There are two parameters that can be tuned in the SMA model. First one is the window size for estimating the running mean and standard deviation. The default value is 15 minutes. Shorter windows will make the estimate of the mean sensitive to transient effects. The second parameter is the multiplier of the standard deviation. The default value is 2. Larger values will cause the model to accept larger deviations from the running mean as normal.

Advanced

The underlying Lightbend Telemetry metric is akka_http_http_server_response_time_ns which is a histogram. The SMA model uses the median of the metric. For worst case scenarios it may be appropriate to use a higher quantile such as 95th percentile.

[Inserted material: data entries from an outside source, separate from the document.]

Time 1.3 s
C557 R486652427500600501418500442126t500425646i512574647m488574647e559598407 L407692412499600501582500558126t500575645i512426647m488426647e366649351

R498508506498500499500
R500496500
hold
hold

akka_http_client_response_time

Akka applications may communicate with remote HTTP servers by making requests and waiting for a response. The akka_http_client_response_time monitor warns if that waiting time is anomalous compared to average wait time, in similar manner to the akka_processing_time monitor.

Failure Examples

TBD

Suggested Actions

TBD

Implementation

This is a SMA monitor based on the measure of the client wait time as provided by Lightbend Telemetry akka_http_http_client_http_client_service_response_time_ns

Tuning

Basic

There are two parameters that can be tuned in the SMA model. First one is the window size for estimating the running mean and standard deviation. The default value is 15 minutes. Shorter windows will make the estimate of the mean sensitive to transient effects. The second parameter is the multiplier of the standard deviation. The default value is 2. Larger values will cause the model to accept larger deviations from the running mean as normal.

Advanced

The underlying Lightbend Telemetry metric is akka_http_http_client_http_client_service_response_time_ns which is a histogram. The SMA model uses the median of the metric. For worst case scenarios it may be appropriate to use a higher quantile such as 95th percentile.

akka_http_server_5xx

Akka HTTP server endpoints may receive requests that cause crashes or otherwise result in 500 class HTTP responses. The akka_http_server_5xx monitor warns if such 5xx errors are observed continuously for 5 minutes.

Failure Examples

TBD

Suggested Actions

TBD

Implementation

This is a threshold model based on the rate of 5xx errors per second as provided by Lightbend Telemetry akka_http_http_server_responses_5xx_rate

Tuning

Basic

The default value of the threshold is 0. Although, this can be changed, it is probably the only meaningful value.